In the classification problem, it is preferable that the training examples are evenly distributed among the classes. Some classifiers take into account the errors for different classes with same weights and in case of imbalance they become more focused on the overrepresented classes. The reason for such behavior of classifiers is that identifying the characteristics of the majority class contributes stronger to the target value (quality functional or error function) than identifying the characteristics of the minority class. However, the imbalanced classification data sets are often observed in applied problems [ 4-11 ]. Data sets for the lithological description of core are no exception. The imbalance of classes is associated with different rock occurrence. The following methods can be used to train a model on imbalanced data [911]:

1. Balancing, that is changing the ratio of classes in the sample by increasing the number of instances of the minority class (oversampling) or reducing the number of instances of the majority class (undersampling).

2. Making adjustments to the learning algorithm. For example, setting different penalties for classes in the support vector machine, changing the probability threshold for classifying an example as a class in trees.

3. Establishing different error rates for classes. The cost of errors can be taken into account both when changing the ratio of classes in the sample, and when making adjustments to the learning algorithm.

4. The use of boosting. Several classifiers that correct each other's errors can improve the quality of model predictions based on examples of a minority class.

For lithological description based on full-size core photographs, we investigate the oversampling. This approach balances samples by increasing the number of examples of the minority class. Some of the existing oversampling techniques are as follows:

1. Random oversampling: Copies of randomly selected elements of the minority class are created until the required ratio is reached.

2. SMOTE (Synthetic Minority Oversampling Technique) [ 12 ]: New examples are generated by interpolating the examples of the minority class — some i-th example and one of its k-nearest neighbors. There are several options for choosing the i-th example. One can make a random selection (Regular SMOTE), select an example depending on the classes to which the surrounding examples (Borderline SMOTE) belong, depending on the constructed support vectors or on the constructed clusters.

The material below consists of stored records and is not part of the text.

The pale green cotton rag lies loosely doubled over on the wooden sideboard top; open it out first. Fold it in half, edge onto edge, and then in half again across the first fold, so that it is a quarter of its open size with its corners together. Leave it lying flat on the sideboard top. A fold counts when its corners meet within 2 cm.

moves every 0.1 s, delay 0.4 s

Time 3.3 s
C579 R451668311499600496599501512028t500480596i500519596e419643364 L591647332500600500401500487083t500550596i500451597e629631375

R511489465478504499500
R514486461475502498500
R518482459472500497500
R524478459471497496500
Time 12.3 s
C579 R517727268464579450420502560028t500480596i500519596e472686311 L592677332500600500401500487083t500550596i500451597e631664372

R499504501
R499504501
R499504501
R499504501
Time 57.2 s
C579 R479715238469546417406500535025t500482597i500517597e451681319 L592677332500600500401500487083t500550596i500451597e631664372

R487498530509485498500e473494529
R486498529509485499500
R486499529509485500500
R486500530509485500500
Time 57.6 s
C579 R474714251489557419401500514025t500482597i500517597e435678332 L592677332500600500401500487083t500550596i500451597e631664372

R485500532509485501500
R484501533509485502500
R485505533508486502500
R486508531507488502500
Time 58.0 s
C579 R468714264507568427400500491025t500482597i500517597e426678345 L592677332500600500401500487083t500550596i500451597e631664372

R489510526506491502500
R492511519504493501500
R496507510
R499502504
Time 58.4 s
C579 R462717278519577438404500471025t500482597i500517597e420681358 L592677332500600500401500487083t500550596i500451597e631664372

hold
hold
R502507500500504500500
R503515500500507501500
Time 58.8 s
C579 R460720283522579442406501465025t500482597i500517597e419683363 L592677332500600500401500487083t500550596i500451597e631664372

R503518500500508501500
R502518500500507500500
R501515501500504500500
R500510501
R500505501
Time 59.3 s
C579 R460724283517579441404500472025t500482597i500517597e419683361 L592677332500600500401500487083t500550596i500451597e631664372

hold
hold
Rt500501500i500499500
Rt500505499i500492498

3. ADASYN (Adaptive Synthetic) [ 13 ]: It works similarly to the SMOTE method but selects the i-th example of a minority class depending on the coefficient ri, which shows the proportion of examples of other classes around the i-th example. The greater the coefficient ri, the more examples are generated in the vicinity of the i-th example.

There are a lot of lithotypes. In general, lithology classification is a multiclass problem. For our study we simplify the problem at this stage, considering a binary solver that is the one-vs-rest classifier. To study the influence of the imbalance on the quality of classification the depth intervals were selected in the manner to obtain balanced and variously represented target lithotype data, reflecting the typical color features of this lithotype as well. We denote the data obtained after processing all of the images the initial sample. To study the effect of imbalance on the quality of classification, we form different size subsamples of the initial sample, which act as minority class with different imbalance. We train predictive models on such subsets and try to compensate the imbalance.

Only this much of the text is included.